Segundo Raimundo Silva, atual presidente da cooperativa, cada um dos 27 funcionários recebe cerca de R$ 700,00 por mês, número que poderia ser maior caso a cooperativa possuísse mais máquinas. O secretário prometeu mais dois caminhões de coleta, além de mais uma prensa e uma máquina de corta-papéis.
“Fui parar no lixão porque tive um casamento enganado. Gosto da Cooperativa porque parei aqui por gostar do que faço”, comemora Vanusa.
Enquanto isso, o tempo, a violência e a falta de acesso a recursos básicos, como saneamento e asfalto, deixam os alunos distantes dos slides montados pela professora Rejane. Algumas aves apresentadas nas imagens resistem à poluição do mangue naquela região e são encontradas com frequência no bairro, mas, para os alunos, tudo é desconhecido. É como se o mangue fosse um oásis em meio ao deserto do lixo.

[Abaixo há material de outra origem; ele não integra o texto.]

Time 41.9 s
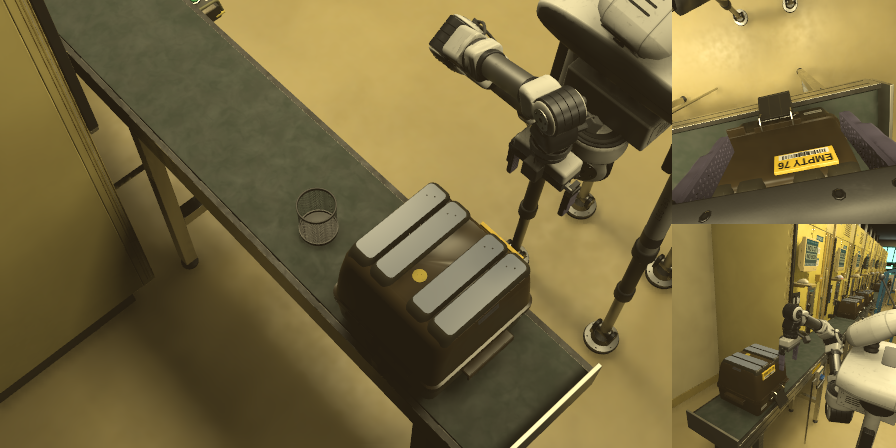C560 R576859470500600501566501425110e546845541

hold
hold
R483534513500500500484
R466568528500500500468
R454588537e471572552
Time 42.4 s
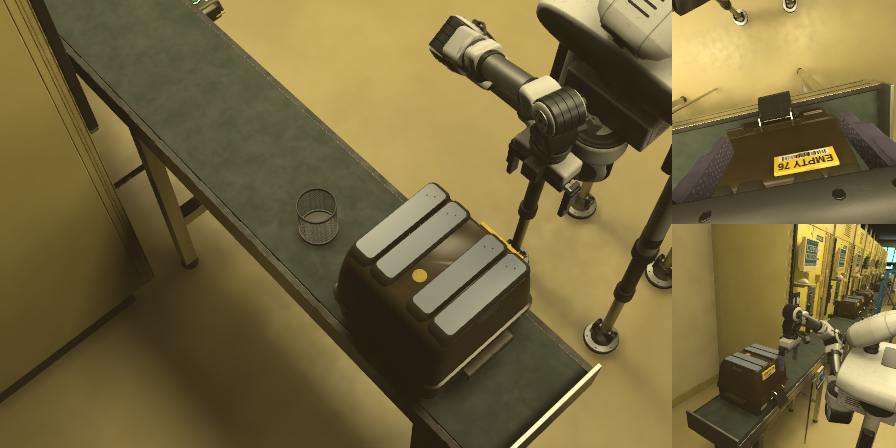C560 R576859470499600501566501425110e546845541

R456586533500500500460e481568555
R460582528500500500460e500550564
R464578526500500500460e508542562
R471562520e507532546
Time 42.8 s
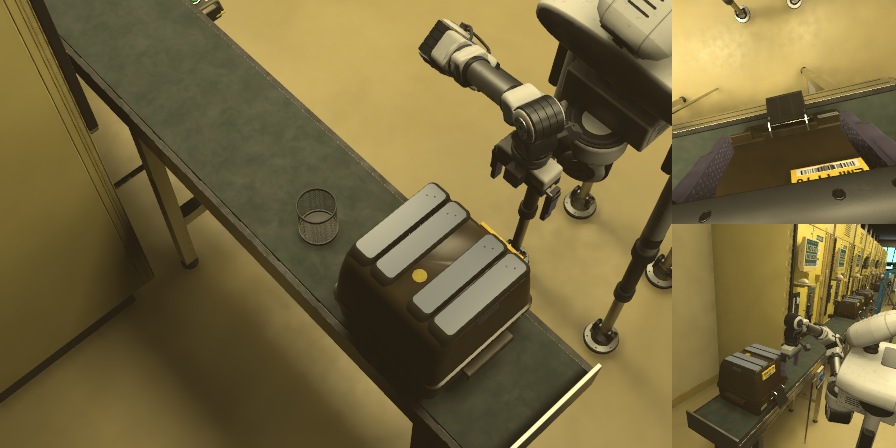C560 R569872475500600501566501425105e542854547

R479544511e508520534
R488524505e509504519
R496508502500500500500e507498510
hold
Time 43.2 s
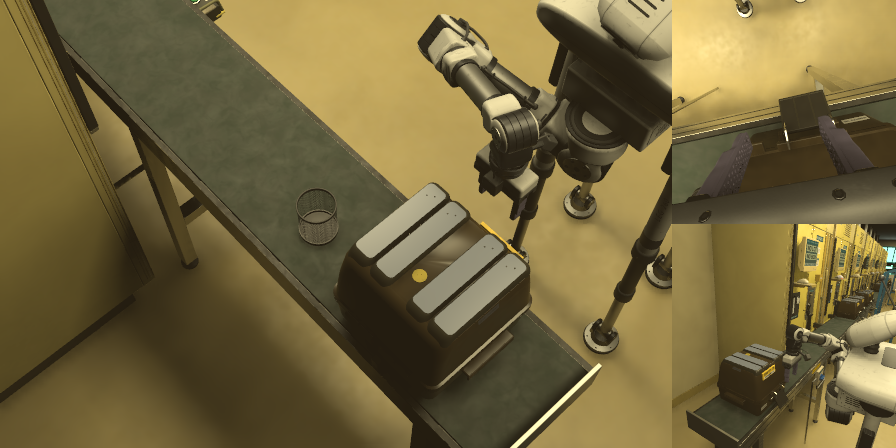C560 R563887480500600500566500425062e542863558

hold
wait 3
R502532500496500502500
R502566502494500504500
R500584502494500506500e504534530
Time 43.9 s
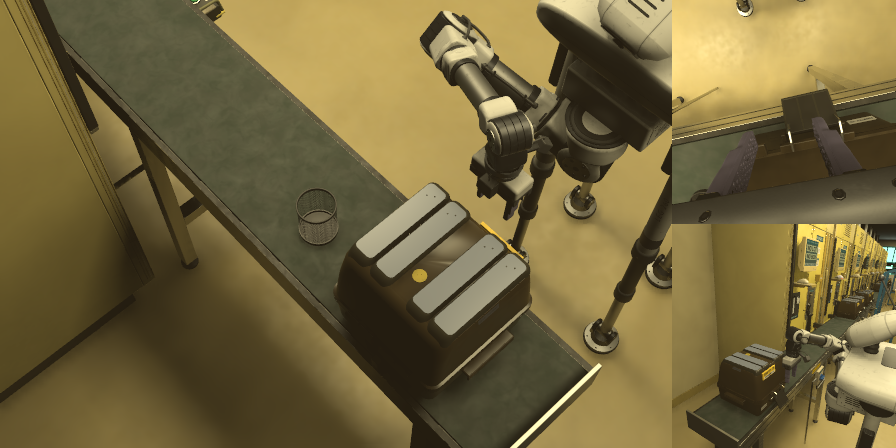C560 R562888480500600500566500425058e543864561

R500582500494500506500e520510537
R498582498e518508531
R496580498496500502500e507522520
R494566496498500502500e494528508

Quando ela pergunta quem tinha ido ao manguezal do bairro ou quem morava mais próximo à área, nenhum dos quarenta alunos presentes levanta a mão. Ao perceber que o constrangimento de muitos alunos denuncia a mentira coletiva, a professora não perde tempo:
“Não tenham vergonha do lugar de vocês. Eu moro há trinta anos no bairro Melvi, e nunca tive medo de admitir isso”, repreende, em alusão à outra região pobre da cidade, também localizada próxima ao mangue. Ela conta que, na idade deles, observava as vizinhas mentirem para os colegas de classe sobre o bairro em que moravam, motivadas pelo medo de serem excluídas pelas filhas das regiões próximas à praia.
Para Rejane Cortes, a vergonha é algo comum entre as crianças que moram perto do mangue.
(Foto: Agnes Guimarães)
A vergonha ensina o adolescente a ser a visita da própria casa, como aconteceu com as amigas de Rejane, incapazes de olhar o extenso quintal do bairro como o caminho para o próximo Parque Estadual da Praia Grande: a Cachoeira Guariúma.
“Agora digo para todos que no final do meu bairro vamos ter uma trilha legal, e que vai atrair vários turistas. Se antes todos tinham vergonha, agora todos querem conhecer o Melvi”, conclui a professora.
“Ei, não esqueceu de ontem, né?”, a aluna da professora Graziela pergunta, enquanto os dedos brincam com os cachos molhados pelo recreio que foi invadido pela chuva. Ela queria as fotos, ou qualquer coisa que provasse que agora ela sabe o que acontece nos arredores do Mar Pequeno.